Staving off the worst of the climate crisis requires dramatically shifting the type of energy we invest in: less in fossil fuel projects and more in clean energy sources. And though investments in fossil fuels are still high—with banks, retirement funds, and academic institutions continuing to funnel money into oil and gas—investments in renewable energy are taking over. For every $1 invested in fossil fuels, about $1.70 is now going to clean energy, according to the International Energy Agency.
Five years ago, that ratio was 1-to-1, IEA Executive Director Fatih Birol said in a statement, noting that the standout is solar, “which is set to overtake the amount of investment going into oil production for the first time.”
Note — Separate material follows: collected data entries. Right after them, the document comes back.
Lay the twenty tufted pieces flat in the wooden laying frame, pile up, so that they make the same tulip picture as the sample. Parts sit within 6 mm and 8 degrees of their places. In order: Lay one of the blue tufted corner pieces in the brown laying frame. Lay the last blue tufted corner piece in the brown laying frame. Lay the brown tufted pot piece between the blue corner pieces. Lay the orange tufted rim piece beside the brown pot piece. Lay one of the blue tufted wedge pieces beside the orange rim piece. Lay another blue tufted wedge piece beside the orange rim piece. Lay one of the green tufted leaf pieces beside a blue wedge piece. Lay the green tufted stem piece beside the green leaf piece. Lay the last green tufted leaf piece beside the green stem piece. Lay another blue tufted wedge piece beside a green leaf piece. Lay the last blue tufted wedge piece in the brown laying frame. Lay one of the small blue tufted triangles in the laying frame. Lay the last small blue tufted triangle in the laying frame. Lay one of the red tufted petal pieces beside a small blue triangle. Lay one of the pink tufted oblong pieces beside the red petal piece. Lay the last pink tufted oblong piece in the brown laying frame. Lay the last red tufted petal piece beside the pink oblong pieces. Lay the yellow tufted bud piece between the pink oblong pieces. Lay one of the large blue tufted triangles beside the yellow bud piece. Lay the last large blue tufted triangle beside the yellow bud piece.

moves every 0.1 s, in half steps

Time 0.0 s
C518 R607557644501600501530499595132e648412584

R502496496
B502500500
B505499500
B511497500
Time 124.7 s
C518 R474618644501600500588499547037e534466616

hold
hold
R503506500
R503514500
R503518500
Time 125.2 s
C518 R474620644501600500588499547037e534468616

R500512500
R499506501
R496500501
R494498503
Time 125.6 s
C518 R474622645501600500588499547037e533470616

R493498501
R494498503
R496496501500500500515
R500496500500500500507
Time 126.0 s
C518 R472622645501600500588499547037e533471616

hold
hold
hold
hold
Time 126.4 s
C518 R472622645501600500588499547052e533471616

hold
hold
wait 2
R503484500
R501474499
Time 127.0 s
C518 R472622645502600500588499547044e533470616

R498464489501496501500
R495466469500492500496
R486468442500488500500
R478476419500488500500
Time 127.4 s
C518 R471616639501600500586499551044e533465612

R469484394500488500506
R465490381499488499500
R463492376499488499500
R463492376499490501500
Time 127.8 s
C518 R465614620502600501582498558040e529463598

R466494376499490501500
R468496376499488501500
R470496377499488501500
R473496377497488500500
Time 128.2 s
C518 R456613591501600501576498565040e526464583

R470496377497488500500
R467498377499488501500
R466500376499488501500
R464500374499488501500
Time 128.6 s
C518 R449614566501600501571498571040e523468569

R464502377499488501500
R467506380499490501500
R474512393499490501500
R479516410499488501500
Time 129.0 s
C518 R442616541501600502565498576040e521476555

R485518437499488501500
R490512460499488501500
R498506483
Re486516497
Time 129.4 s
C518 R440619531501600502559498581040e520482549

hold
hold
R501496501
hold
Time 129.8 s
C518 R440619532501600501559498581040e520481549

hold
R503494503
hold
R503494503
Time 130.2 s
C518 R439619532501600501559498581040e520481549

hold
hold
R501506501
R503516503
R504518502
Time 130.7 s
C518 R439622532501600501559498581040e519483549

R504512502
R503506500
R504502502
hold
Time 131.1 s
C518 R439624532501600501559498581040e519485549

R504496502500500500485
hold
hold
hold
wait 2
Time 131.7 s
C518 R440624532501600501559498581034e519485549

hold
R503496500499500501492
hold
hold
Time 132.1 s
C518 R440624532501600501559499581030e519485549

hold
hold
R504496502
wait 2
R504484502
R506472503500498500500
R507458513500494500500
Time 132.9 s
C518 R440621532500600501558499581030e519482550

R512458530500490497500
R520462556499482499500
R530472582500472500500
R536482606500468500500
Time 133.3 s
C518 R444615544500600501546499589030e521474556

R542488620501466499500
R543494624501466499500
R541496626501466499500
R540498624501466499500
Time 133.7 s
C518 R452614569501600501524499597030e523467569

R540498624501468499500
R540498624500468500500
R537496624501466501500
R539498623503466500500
The numbers come from a recent IEA report on world energy investments, which looked at the investment picture in 2022 and the landscape for 2023. In total, about $2.8 trillion is set to be invested in energy across the globe by the end of this year, and more than $1.7 trillion of that is anticipated to go toward “clean technologies,” including not just renewable power plants and energy grids but also electric vehicles, storage solutions, low-emissions fuels, and heat pumps.
The rest of it, more than $1 trillion, is expected to go to coal, gas, and oil. That’s still a massive amount, though a movement to divest from fossil fuels has gained steam in recent years, taking trillions away from fossil fuel projects. The IEA notes that events like Russia’s invasion of Ukraine and the passing of the Inflation Reduction Act in the U.S. have also heightened concerns over energy security and fossil fuel use while boosting support for clean energy.
Still, fossil fuel investment—and use—is higher than what climate goals allow for: Coal demand hit an all-time high in 2022, and coal investment so far this year is on track to reach almost six times the levels planned for 2030, according to the IEA’s Net Zero Emissions by 2050 Scenario.
One reason for the increase in clean energy investments may be tied to decreasing costs. Between 2009 and 2019, the price of solar dropped 89%, and the price of onshore wind dropped 70%. Meanwhile, electricity from a new coal plant became 177% more expensive than electricity from new solar panels.
Clean energy prices are expected to keep declining. However, higher interest rates, the cost of capital, and “financially strained utilities” are holding clean energy investments back in many countries, according to the IEA. “Much more needs to be done by the international community,” the agency writes, “especially to drive investment in lower-income economies where the private sector has been reluctant to venture.”